Die kleine Blonde flog in seine ausgebreiteten Arme, nebenan machte sich Luca über Michelle her, begrüßte sie ebenso stürmisch. Clarissa schmiegte sich so eng an Nils, dass es scheinen mochte als wolle sie mit ihm Eins werden. Nils drückte die Kleine fest an sich, küsste sie. Clarissa schaute ihn aus der niedrigen Perspektive mit großen Augen an.
„Ich liebe dich!“, sagte Nils nachdrücklich und küsste das Mädchen nochmals. Es lächelte glücklich.
Die Mädchen begrüßten sich ebenso leidenschaftlich, küssten sich, umarmten sich ein ums andere Mal. Nils überwand sich und umarmte auch Luca.

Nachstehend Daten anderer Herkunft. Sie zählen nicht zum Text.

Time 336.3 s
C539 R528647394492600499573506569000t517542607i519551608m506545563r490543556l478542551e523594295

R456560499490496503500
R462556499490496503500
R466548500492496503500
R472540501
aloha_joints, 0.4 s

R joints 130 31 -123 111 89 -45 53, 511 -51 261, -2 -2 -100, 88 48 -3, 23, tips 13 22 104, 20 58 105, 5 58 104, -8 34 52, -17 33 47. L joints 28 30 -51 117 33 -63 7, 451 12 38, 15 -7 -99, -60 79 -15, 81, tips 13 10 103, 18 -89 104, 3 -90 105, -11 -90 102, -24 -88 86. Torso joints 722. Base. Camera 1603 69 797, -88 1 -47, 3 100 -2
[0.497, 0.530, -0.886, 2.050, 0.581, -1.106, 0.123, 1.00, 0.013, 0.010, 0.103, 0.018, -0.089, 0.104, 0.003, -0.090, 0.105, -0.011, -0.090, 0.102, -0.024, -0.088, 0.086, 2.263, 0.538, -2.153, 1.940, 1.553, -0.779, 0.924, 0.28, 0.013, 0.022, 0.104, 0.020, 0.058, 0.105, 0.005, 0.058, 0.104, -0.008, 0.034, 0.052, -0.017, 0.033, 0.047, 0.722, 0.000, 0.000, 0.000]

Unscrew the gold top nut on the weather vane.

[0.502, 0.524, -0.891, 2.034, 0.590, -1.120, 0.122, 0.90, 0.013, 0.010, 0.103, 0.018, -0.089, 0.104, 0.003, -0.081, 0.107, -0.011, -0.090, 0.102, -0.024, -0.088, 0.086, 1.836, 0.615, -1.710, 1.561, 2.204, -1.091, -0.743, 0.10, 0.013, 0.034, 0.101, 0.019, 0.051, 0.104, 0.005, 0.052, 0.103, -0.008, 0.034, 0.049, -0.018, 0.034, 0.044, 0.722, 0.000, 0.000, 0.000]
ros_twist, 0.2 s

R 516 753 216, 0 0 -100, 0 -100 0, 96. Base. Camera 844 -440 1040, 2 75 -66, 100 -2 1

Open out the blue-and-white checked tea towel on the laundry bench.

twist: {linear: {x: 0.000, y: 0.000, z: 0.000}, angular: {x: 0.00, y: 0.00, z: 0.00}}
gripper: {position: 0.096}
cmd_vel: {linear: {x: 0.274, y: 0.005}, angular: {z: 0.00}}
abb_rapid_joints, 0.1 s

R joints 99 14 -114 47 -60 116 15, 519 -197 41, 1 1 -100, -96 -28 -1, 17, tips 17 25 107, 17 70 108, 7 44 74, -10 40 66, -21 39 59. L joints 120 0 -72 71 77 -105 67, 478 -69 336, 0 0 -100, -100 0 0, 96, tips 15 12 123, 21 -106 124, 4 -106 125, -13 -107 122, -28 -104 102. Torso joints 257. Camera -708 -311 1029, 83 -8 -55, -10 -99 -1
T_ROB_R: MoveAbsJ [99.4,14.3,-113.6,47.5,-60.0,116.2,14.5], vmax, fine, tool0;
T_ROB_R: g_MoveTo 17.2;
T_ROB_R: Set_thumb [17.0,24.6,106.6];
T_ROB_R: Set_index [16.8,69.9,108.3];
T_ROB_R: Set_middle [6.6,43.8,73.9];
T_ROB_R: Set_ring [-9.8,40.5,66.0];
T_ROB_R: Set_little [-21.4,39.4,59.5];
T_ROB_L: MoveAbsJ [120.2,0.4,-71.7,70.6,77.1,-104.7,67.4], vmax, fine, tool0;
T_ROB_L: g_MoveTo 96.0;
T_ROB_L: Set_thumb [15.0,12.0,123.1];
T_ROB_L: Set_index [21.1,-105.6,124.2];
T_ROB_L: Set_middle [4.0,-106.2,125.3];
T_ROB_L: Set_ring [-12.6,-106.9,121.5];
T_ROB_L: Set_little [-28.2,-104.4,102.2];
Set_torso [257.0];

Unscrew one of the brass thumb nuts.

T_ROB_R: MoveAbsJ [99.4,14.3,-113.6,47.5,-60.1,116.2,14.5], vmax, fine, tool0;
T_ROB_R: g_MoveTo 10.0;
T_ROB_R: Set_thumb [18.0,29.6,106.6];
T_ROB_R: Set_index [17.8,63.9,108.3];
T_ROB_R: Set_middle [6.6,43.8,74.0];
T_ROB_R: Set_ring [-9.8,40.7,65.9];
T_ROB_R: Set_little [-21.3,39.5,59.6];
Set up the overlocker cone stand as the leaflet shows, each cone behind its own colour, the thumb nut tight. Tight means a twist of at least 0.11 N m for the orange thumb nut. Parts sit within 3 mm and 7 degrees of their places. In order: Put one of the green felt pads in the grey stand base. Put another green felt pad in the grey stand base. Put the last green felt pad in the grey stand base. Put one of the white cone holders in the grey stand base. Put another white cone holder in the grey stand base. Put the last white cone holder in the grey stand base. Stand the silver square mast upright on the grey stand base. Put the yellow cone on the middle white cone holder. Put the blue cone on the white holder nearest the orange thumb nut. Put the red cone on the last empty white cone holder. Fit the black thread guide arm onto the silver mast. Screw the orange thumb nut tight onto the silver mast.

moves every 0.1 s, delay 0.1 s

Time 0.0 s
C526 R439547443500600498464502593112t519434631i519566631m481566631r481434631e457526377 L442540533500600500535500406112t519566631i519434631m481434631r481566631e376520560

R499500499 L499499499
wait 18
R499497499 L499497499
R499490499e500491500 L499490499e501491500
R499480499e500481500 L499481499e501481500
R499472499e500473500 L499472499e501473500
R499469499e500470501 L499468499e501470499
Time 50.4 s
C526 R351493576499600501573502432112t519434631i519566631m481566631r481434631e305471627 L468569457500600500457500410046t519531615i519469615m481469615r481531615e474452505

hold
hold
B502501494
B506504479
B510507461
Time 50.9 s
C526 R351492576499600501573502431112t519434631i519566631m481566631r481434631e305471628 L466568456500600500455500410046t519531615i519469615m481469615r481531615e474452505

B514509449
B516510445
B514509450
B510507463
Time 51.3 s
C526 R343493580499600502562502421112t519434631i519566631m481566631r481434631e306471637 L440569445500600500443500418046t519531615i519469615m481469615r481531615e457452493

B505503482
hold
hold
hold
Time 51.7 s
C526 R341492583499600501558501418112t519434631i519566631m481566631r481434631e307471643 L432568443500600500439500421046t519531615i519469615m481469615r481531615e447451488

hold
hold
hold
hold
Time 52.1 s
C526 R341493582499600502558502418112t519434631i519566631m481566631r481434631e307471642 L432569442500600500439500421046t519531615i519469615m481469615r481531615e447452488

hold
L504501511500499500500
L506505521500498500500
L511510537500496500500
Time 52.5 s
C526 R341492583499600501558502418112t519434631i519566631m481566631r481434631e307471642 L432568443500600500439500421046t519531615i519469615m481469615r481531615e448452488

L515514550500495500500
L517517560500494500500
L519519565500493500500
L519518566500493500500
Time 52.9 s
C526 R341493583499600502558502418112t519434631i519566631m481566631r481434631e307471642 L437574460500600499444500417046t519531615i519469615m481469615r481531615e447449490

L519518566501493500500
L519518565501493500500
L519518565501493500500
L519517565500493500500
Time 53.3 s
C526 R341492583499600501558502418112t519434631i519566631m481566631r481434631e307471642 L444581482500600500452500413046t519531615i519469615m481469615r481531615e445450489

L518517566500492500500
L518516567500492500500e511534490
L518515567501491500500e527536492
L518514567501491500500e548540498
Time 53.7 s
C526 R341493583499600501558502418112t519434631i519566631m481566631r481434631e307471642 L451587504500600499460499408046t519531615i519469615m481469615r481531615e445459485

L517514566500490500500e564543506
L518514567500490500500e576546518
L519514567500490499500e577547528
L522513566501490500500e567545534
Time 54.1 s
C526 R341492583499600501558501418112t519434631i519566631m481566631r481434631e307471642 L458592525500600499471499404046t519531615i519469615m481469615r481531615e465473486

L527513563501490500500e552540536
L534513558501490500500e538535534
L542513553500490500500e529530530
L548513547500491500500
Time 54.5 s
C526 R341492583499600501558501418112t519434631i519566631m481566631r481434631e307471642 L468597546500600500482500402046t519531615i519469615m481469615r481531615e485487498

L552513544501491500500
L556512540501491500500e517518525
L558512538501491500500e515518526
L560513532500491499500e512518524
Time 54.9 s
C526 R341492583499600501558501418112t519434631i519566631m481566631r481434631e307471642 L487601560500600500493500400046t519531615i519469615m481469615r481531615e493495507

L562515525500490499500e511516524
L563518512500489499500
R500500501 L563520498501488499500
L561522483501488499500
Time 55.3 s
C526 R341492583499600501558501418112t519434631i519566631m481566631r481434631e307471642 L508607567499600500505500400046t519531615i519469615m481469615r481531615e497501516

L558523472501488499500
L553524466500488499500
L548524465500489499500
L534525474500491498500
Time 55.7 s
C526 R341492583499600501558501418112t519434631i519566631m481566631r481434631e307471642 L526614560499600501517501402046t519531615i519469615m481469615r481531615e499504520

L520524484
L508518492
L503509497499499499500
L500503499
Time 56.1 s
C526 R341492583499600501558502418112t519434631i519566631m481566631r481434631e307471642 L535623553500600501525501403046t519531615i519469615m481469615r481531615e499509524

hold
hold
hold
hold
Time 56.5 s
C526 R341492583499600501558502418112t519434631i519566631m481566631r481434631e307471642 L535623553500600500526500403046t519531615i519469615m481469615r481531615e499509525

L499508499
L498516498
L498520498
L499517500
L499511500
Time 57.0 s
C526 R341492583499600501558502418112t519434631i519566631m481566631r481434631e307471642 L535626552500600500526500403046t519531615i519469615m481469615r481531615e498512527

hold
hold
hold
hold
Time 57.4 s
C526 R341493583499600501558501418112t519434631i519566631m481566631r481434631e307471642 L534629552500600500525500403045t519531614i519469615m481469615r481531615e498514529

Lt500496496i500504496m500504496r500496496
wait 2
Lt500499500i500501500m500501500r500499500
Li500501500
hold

„Willkommen in München“, meinte er mit seiner tiefen Stimme, dann, weniger förmlich: „Meine Fresse bin ich froh euch zu sehen. Wo wart ihr so lange?“
Luca griente, boxte ihm leicht auf den Oberarm. Er packte den Bizeps fest und drückte ihn, erstaunt meinte er:
„Du lieber Himmel, hast du nochmal zugelegt, du oller Angeber?“, er lächelte dabei, er war stolz auf seinen Nils.
„Ach was“, meinte Nils gut gelaunt, „Schön dass ihr da seid, soll ich dir den Rucksack abnehmen? Wie war der Flug?“
„Sehe ich altersschwach aus oder wie?“, erwiderte Luca aufgekratzt, „Der Flug war kurz aber aufregend, wir fliegen ja nicht so oft. Ist eine geile Idee, einfach mal so hin und her zu hoppen.“
Trotz der Tatsache dass sie nur wenige Wochen getrennt waren kam ihnen die Zeit ohne einander verloren vor, so fühlten sie jetzt in diesem Augenblick. Nils nahm Clarissa in den Arm, Luca kümmerte sich um Michelle. Die Mädchen quasselten ununterbrochen miteinander, meistens gleichzeitig gaben sie die wichtigsten Neuigkeiten weiter. Obwohl sie täglich oft mehrmals telefonierten gab es ungeheure Datenmengen die ausgetauscht werden mussten. Die Jungen hörten zu, schauten sich an, nickten, grinsten dazu.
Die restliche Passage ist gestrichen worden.